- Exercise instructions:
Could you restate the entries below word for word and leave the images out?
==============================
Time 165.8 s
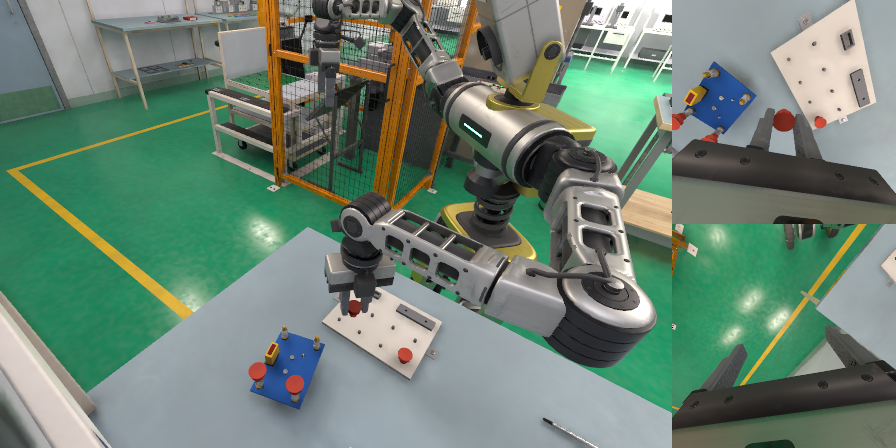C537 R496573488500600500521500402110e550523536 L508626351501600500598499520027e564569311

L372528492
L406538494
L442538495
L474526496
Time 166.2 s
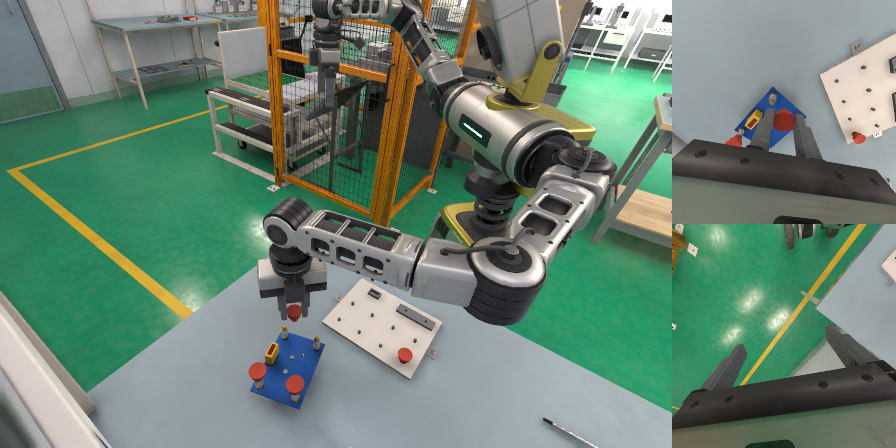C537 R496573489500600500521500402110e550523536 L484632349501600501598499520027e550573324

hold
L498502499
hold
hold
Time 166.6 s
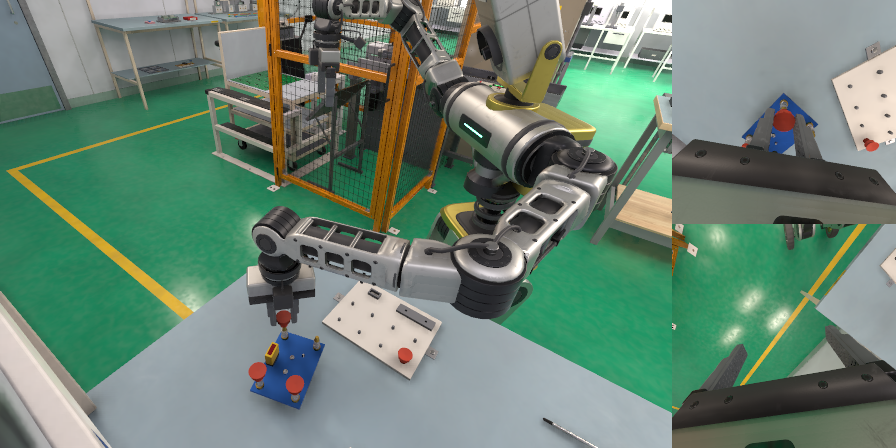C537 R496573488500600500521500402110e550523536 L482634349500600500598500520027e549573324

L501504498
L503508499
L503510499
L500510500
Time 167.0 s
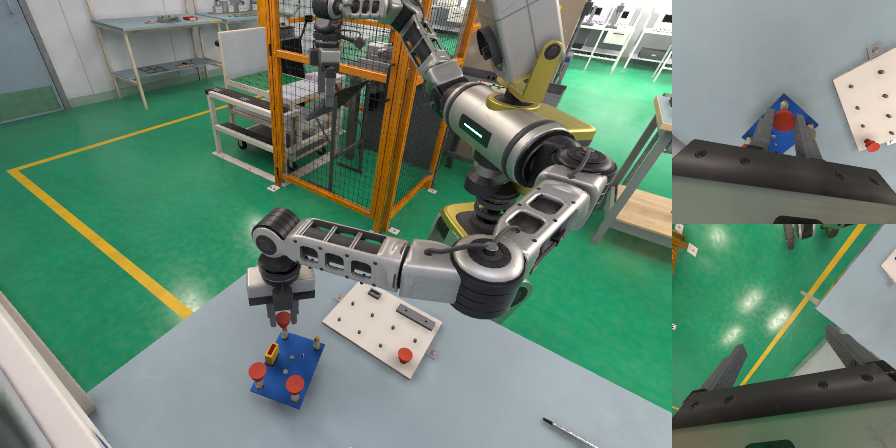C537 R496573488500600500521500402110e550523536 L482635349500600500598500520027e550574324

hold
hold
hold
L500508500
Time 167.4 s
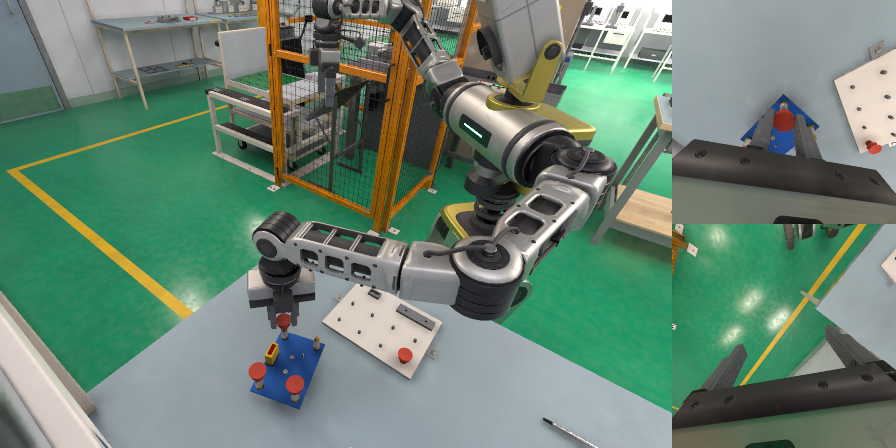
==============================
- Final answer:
Time 165.8 s
C537 R496573488500600500521500402110e550523536 L508626351501600500598499520027e564569311

L372528492
L406538494
L442538495
L474526496
Time 166.2 s
C537 R496573489500600500521500402110e550523536 L484632349501600501598499520027e550573324

hold
L498502499
hold
hold
Time 166.6 s
C537 R496573488500600500521500402110e550523536 L482634349500600500598500520027e549573324

L501504498
L503508499
L503510499
L500510500
Time 167.0 s
C537 R496573488500600500521500402110e550523536 L482635349500600500598500520027e550574324

hold
hold
hold
L500508500
Time 167.4 s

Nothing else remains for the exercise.